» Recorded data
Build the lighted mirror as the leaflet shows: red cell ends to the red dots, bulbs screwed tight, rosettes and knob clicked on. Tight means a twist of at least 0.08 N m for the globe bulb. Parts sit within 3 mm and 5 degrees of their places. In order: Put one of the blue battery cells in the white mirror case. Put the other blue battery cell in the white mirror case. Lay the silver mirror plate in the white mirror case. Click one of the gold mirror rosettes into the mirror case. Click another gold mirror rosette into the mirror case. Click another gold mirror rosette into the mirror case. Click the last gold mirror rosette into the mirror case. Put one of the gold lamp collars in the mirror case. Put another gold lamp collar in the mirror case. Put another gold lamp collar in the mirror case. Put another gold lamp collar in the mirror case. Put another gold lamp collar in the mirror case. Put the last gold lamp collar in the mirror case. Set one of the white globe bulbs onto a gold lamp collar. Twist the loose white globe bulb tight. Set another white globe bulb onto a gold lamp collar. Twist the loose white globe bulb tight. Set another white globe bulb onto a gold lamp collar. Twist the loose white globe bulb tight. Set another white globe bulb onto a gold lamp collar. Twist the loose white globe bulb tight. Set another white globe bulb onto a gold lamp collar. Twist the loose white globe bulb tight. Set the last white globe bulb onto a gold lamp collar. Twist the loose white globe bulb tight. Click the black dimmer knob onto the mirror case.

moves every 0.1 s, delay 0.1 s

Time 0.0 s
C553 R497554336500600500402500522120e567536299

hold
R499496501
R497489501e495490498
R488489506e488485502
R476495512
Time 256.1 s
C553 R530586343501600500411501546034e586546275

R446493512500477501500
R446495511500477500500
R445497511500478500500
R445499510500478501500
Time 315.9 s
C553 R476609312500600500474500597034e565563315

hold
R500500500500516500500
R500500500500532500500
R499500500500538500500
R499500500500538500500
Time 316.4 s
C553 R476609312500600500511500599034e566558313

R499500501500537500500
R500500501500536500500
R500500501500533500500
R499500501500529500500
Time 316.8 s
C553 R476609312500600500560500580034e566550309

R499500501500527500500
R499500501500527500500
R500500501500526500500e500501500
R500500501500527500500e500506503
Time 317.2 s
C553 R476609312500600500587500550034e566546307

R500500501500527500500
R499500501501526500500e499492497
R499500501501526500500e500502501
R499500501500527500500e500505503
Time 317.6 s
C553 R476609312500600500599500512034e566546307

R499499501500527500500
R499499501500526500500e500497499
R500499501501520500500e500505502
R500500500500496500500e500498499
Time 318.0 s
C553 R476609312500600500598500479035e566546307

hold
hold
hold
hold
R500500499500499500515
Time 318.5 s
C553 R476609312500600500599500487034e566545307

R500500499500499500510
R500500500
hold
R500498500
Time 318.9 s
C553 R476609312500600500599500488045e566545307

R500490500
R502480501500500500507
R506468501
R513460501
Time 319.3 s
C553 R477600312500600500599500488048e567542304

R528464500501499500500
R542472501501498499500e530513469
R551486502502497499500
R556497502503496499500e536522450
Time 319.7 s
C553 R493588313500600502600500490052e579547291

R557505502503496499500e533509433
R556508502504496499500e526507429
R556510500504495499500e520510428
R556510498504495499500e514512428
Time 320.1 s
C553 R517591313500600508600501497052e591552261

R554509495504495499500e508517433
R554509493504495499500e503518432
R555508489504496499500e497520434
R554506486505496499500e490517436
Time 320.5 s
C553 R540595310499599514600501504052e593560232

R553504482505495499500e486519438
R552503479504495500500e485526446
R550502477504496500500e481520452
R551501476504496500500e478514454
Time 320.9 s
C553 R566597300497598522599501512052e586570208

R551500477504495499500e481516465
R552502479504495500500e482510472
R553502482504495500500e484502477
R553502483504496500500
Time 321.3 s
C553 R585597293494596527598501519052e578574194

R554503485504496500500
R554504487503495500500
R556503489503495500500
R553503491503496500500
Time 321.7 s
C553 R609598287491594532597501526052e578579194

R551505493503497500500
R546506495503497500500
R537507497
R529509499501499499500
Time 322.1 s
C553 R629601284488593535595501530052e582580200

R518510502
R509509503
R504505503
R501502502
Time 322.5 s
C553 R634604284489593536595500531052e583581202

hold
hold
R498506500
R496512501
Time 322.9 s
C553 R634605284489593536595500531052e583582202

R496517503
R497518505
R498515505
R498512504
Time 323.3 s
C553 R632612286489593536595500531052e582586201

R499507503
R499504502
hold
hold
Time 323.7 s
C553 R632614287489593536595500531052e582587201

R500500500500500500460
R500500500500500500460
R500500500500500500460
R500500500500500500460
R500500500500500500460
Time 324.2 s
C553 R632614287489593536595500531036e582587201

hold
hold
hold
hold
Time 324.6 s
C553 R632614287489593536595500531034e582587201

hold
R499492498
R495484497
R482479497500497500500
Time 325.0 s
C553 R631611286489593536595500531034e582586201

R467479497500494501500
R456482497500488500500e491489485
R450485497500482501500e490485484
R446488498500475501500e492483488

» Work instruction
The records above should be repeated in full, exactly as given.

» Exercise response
Build the lighted mirror as the leaflet shows: red cell ends to the red dots, bulbs screwed tight, rosettes and knob clicked on. Tight means a twist of at least 0.08 N m for the globe bulb. Parts sit within 3 mm and 5 degrees of their places. In order: Put one of the blue battery cells in the white mirror case. Put the other blue battery cell in the white mirror case. Lay the silver mirror plate in the white mirror case. Click one of the gold mirror rosettes into the mirror case. Click another gold mirror rosette into the mirror case. Click another gold mirror rosette into the mirror case. Click the last gold mirror rosette into the mirror case. Put one of the gold lamp collars in the mirror case. Put another gold lamp collar in the mirror case. Put another gold lamp collar in the mirror case. Put another gold lamp collar in the mirror case. Put another gold lamp collar in the mirror case. Put the last gold lamp collar in the mirror case. Set one of the white globe bulbs onto a gold lamp collar. Twist the loose white globe bulb tight. Set another white globe bulb onto a gold lamp collar. Twist the loose white globe bulb tight. Set another white globe bulb onto a gold lamp collar. Twist the loose white globe bulb tight. Set another white globe bulb onto a gold lamp collar. Twist the loose white globe bulb tight. Set another white globe bulb onto a gold lamp collar. Twist the loose white globe bulb tight. Set the last white globe bulb onto a gold lamp collar. Twist the loose white globe bulb tight. Click the black dimmer knob onto the mirror case.

moves every 0.1 s, delay 0.1 s

Time 0.0 s
C553 R497554336500600500402500522120e567536299

hold
R499496501
R497489501e495490498
R488489506e488485502
R476495512
Time 256.1 s
C553 R530586343501600500411501546034e586546275

R446493512500477501500
R446495511500477500500
R445497511500478500500
R445499510500478501500
Time 315.9 s
C553 R476609312500600500474500597034e565563315

hold
R500500500500516500500
R500500500500532500500
R499500500500538500500
R499500500500538500500
Time 316.4 s
C553 R476609312500600500511500599034e566558313

R499500501500537500500
R500500501500536500500
R500500501500533500500
R499500501500529500500
Time 316.8 s
C553 R476609312500600500560500580034e566550309

R499500501500527500500
R499500501500527500500
R500500501500526500500e500501500
R500500501500527500500e500506503
Time 317.2 s
C553 R476609312500600500587500550034e566546307

R500500501500527500500
R499500501501526500500e499492497
R499500501501526500500e500502501
R499500501500527500500e500505503
Time 317.6 s
C553 R476609312500600500599500512034e566546307

R499499501500527500500
R499499501500526500500e500497499
R500499501501520500500e500505502
R500500500500496500500e500498499
Time 318.0 s
C553 R476609312500600500598500479035e566546307

hold
hold
hold
hold
R500500499500499500515
Time 318.5 s
C553 R476609312500600500599500487034e566545307

R500500499500499500510
R500500500
hold
R500498500
Time 318.9 s
C553 R476609312500600500599500488045e566545307

R500490500
R502480501500500500507
R506468501
R513460501
Time 319.3 s
C553 R477600312500600500599500488048e567542304

R528464500501499500500
R542472501501498499500e530513469
R551486502502497499500
R556497502503496499500e536522450
Time 319.7 s
C553 R493588313500600502600500490052e579547291

R557505502503496499500e533509433
R556508502504496499500e526507429
R556510500504495499500e520510428
R556510498504495499500e514512428
Time 320.1 s
C553 R517591313500600508600501497052e591552261

R554509495504495499500e508517433
R554509493504495499500e503518432
R555508489504496499500e497520434
R554506486505496499500e490517436
Time 320.5 s
C553 R540595310499599514600501504052e593560232

R553504482505495499500e486519438
R552503479504495500500e485526446
R550502477504496500500e481520452
R551501476504496500500e478514454
Time 320.9 s
C553 R566597300497598522599501512052e586570208

R551500477504495499500e481516465
R552502479504495500500e482510472
R553502482504495500500e484502477
R553502483504496500500
Time 321.3 s
C553 R585597293494596527598501519052e578574194

R554503485504496500500
R554504487503495500500
R556503489503495500500
R553503491503496500500
Time 321.7 s
C553 R609598287491594532597501526052e578579194

R551505493503497500500
R546506495503497500500
R537507497
R529509499501499499500
Time 322.1 s
C553 R629601284488593535595501530052e582580200

R518510502
R509509503
R504505503
R501502502
Time 322.5 s
C553 R634604284489593536595500531052e583581202

hold
hold
R498506500
R496512501
Time 322.9 s
C553 R634605284489593536595500531052e583582202

R496517503
R497518505
R498515505
R498512504
Time 323.3 s
C553 R632612286489593536595500531052e582586201

R499507503
R499504502
hold
hold
Time 323.7 s
C553 R632614287489593536595500531052e582587201

R500500500500500500460
R500500500500500500460
R500500500500500500460
R500500500500500500460
R500500500500500500460
Time 324.2 s
C553 R632614287489593536595500531036e582587201

hold
hold
hold
hold
Time 324.6 s
C553 R632614287489593536595500531034e582587201

hold
R499492498
R495484497
R482479497500497500500
Time 325.0 s
C553 R631611286489593536595500531034e582586201

R467479497500494501500
R456482497500488500500e491489485
R450485497500482501500e490485484
R446488498500475501500e492483488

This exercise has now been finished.